Ivan Krastev est le dirigeant du Centre pour les Stratégies Libérales basé à Sofia et occupe une position de membre à l’Institut Autrichien des Sciences Humaines à Vienne. Il est notamment l’auteur de « Le Destin de l’Europe » (Premier Parallèle, 2017) et, en collaboration avec Stephen Holmes, « Le Moment Illibéral » (Fayard, 2019).
Alors que les élections européennes approchent, quelles sont les principaux dissensions idéologiques en jeu?

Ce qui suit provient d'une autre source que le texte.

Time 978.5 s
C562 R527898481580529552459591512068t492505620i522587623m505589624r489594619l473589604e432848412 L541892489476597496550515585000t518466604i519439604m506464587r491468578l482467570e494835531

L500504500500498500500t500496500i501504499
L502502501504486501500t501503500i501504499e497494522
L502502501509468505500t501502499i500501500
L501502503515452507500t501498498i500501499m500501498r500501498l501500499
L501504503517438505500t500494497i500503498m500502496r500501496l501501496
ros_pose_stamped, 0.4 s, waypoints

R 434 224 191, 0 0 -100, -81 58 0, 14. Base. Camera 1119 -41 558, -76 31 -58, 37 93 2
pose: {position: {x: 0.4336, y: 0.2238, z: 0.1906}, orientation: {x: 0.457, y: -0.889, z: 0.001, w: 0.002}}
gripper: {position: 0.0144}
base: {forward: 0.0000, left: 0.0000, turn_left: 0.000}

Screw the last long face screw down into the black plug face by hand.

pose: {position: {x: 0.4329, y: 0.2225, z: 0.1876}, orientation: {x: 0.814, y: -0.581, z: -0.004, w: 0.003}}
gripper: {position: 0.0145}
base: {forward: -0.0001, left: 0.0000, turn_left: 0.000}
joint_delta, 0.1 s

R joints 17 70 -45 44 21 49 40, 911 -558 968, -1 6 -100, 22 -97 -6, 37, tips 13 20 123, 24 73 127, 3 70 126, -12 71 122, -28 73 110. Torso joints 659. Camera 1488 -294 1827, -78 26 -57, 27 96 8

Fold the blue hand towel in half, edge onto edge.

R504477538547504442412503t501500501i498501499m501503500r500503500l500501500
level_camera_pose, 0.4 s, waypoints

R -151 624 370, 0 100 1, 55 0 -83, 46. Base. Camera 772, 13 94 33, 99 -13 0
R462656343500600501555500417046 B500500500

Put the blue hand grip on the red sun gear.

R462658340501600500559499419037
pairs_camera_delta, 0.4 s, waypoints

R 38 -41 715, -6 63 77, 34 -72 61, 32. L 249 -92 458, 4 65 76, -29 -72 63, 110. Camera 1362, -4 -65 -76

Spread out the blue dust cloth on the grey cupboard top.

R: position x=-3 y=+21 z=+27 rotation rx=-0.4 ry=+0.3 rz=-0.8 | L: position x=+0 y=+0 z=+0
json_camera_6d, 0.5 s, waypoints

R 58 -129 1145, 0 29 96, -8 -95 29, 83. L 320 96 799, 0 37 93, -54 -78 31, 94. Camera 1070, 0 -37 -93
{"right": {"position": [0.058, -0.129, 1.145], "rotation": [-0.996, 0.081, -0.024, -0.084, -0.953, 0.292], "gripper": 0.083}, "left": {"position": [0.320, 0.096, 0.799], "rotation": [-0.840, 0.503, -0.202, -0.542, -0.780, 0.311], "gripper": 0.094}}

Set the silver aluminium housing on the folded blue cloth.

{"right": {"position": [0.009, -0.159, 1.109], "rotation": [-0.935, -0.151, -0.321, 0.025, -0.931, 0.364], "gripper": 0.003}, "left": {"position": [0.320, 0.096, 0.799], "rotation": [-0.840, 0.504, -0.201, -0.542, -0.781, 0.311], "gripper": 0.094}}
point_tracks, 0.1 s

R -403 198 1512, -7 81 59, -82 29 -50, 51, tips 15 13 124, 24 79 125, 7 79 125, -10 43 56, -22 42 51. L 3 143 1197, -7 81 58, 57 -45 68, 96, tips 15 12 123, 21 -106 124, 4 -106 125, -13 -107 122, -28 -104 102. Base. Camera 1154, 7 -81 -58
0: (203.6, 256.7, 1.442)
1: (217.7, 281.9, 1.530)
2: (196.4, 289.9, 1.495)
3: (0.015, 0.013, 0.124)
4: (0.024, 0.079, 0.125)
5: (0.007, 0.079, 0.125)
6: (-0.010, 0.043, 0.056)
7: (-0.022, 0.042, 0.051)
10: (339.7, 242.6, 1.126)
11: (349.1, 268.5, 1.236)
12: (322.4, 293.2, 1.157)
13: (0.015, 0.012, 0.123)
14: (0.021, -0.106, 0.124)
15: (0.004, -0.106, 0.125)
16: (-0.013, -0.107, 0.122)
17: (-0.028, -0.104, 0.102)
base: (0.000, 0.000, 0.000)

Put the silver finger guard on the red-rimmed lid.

Selon ma perspective, la politique européenne se caractérise par une lutte entre deux différentes formes de « rébellion contre l’extinction ». D’un côté, il y a les activistes environnementaux, horrifiés à l’idée que nos mode de vie pourraient anéantir la vie sur la Terre si nous ne les modifions pas de manière radicale. De l’autre, on trouve la droite convaincue de la théorie du « grand remplacement », qui craint que notre manière de vivre ne disparaisse, sauf si des solutions radicales pour endiguer ce qu’ils perçoivent comme des menaces ne sont pas mises en place.
Nous traversons une période bouleversante. Comme la noté l’écrivain Milan Kundera, « le vertige n’est pas seulement la peur de chuter. C’est l’appel du vide en dessous de nous qui nous fascine et nous attire, l’envie de tomber dont nous nous efforçons par la suite de nous débarrasser avec horreur ».
Ces quinze dernières années ont été marquées par une série de crises qui ont déchiré l’Union Européenne. La crise écologique a forcé les Européens à envisager un monde qui pourrait continuer sans eux. La crise économique a semé le doute : est-ce que leurs enfants auront une vie meilleure que celle de leur génération ? Quant à la crise migratoire, elle a généré une peur identitaire.
La pandémie a mis en évidence les côtés négatifs de la mondialisation, tout en convainquant de nombreux Européens que nous avons atteint une phase autoritaire. La guerre en Ukraine, d’autre part, a brutalement détruit l’illusion que les conflits majeurs étaient inconcevables sur le sol européen et que la sécurité de l’Union européenne était assurée.
Quels sont les éléments qui lient toutes ces crises qui perturbent l’Europe ?
Les cinq crises que j’ai mentionnées ont plusieurs points en commun : elles s’étendent à toute l’Europe ; elles sont perçues comme des menaces à l’existence même ; elles ont une influence notable sur les politiques gouvernementales ; et aucune d’entre elles n’a reçu de réponse adéquate. Comme les spectres de l’époque médiévale, elles reviennent sans cesse ou ne disparaissent jamais vraiment : La crise financière mondiale de 2009-2010 a refait surface avec l’inflation de 2022-2023 ; le nombre de migrants en situation irrégulière reste élevé. L’annexion de la Crimée par la Russie en 2014 a conduit à l’invasion de l’Ukraine par cette même Russie en 2022, une guerre totale instaurée par Vladimir Poutine.